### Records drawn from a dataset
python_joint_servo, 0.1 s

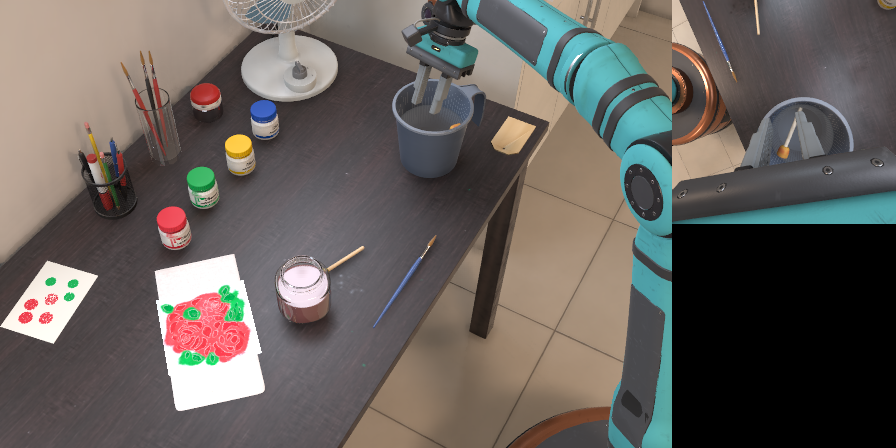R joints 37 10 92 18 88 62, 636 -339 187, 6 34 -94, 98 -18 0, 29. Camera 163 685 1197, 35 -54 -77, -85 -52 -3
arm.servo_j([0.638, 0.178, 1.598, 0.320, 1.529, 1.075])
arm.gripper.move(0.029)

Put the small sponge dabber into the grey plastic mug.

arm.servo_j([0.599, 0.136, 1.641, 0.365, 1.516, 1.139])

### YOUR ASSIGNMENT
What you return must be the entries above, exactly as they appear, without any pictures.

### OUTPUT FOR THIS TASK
python_joint_servo, 0.1 s

R joints 37 10 92 18 88 62, 636 -339 187, 6 34 -94, 98 -18 0, 29. Camera 163 685 1197, 35 -54 -77, -85 -52 -3
arm.servo_j([0.638, 0.178, 1.598, 0.320, 1.529, 1.075])
arm.gripper.move(0.029)

Put the small sponge dabber into the grey plastic mug.

arm.servo_j([0.599, 0.136, 1.641, 0.365, 1.516, 1.139])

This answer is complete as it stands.